O lado geográfico ou lado do poder. O da Polícia ou o do crime organizado, de qual das facções entre muitas que formam o poder paralelo na República.
Dia seguinte fomos visitar o último tio vivo de Célia Maria, vindo do Rio Grande do Norte na década de 1950. Hoje com 92 anos, sua casa em antigo subúrbio carioca mais parece uma prisão. Toda cercada de grades, trancada de chaves.
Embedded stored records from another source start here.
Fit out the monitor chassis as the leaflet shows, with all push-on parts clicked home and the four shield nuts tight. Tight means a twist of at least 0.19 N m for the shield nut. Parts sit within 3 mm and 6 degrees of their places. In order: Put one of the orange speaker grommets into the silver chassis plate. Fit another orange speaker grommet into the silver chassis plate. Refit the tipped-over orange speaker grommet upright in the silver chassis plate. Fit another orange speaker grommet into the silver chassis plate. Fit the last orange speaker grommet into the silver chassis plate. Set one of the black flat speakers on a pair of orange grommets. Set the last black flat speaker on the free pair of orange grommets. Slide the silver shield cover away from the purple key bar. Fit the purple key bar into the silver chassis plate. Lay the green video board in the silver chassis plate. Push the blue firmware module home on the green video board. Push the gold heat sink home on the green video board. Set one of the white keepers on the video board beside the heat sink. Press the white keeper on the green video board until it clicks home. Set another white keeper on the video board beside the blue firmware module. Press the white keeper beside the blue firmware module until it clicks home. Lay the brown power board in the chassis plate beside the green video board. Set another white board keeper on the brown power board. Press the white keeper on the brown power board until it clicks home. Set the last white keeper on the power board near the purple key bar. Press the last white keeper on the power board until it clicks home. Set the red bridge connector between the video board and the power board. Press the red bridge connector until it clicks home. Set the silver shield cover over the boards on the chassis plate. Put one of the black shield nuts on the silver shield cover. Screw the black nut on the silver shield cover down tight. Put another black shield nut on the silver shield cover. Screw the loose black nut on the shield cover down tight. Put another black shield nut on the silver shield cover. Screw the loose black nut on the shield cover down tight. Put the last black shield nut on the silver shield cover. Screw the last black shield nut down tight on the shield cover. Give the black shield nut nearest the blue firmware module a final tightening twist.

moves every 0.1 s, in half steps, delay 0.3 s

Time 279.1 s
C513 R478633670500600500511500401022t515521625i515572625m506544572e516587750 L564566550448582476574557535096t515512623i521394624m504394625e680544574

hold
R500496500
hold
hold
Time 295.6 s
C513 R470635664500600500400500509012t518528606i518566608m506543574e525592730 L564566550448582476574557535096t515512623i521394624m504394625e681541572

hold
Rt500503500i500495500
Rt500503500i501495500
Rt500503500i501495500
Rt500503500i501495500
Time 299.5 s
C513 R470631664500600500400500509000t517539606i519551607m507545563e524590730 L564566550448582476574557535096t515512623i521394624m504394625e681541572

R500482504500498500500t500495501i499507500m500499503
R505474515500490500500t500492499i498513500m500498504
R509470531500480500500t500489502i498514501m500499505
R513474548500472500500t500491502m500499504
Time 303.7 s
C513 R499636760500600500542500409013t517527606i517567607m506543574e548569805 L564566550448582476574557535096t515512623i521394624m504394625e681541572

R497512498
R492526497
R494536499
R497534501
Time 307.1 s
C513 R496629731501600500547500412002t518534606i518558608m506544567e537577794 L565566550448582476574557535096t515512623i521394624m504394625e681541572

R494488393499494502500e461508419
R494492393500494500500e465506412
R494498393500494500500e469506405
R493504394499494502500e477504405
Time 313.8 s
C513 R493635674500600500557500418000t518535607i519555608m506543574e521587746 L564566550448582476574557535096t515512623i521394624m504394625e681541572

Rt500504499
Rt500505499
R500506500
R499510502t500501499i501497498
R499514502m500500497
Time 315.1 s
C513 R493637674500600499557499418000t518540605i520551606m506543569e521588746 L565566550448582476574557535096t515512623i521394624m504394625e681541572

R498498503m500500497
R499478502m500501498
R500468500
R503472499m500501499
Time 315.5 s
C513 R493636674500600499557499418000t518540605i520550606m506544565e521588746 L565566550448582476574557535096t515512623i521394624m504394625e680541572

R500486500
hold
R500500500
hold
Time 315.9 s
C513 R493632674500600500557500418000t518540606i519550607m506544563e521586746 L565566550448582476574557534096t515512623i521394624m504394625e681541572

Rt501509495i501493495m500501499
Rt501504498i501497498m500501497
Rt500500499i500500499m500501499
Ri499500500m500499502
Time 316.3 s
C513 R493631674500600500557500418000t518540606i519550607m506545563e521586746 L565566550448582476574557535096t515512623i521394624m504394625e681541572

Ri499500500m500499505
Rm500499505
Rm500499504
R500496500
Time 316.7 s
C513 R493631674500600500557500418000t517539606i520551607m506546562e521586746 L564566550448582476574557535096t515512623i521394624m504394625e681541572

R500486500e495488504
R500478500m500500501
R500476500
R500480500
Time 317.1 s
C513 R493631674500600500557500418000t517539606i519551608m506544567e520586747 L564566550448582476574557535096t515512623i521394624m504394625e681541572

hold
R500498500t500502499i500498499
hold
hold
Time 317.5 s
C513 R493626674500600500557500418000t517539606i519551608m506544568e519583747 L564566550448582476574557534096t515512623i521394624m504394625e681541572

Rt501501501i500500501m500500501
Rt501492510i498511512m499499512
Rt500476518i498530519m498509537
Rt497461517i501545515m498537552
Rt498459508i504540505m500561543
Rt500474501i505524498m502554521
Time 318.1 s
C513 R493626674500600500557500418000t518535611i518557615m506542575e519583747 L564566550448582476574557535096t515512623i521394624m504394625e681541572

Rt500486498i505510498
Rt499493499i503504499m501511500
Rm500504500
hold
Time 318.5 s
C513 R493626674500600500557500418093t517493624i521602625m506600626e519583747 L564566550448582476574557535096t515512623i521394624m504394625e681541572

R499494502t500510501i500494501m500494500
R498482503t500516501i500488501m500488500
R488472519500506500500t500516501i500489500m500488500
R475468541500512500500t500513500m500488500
Mandei instalar três câmeras de segurança, levantou-se para mostrar o local exato de cada uma, mesmo assim não durmo tranquilo! Vocês viram o posto de gasolina que foi incendiado ontem de madrugada? Aqui pertinho, os bandidos não acharam dinheiro no caixa e com raiva explodiram tudo.
Isso a dois dias do réveillon.
Não foi tão apavorante a passagem do ano. Rigoroso planejamento foi executado. Todas as ruas de acesso à Atlântica tinham revista individual para apreensão de qualquer instrumento usável para agredir: de armas de fogo a simples cabo de bandeira! As pessoas enchiam garrafas plásticas com bebidas, fazenda mais lenta as enormes filas. Veículos policiais, bombeiros, ambulância em pontos estratégicos ou circulando. Nos dois quilômetros que andei nada vi de agressão… Até parentes que nos alertaram, lá estavam com seus celulares documentando o réveillon de privilegiados foliões! Mas tem uma coisa: fedor na vizinhança dos mijadores móveis…
Mesmo assim, o Rio de Janeiro continua lindo!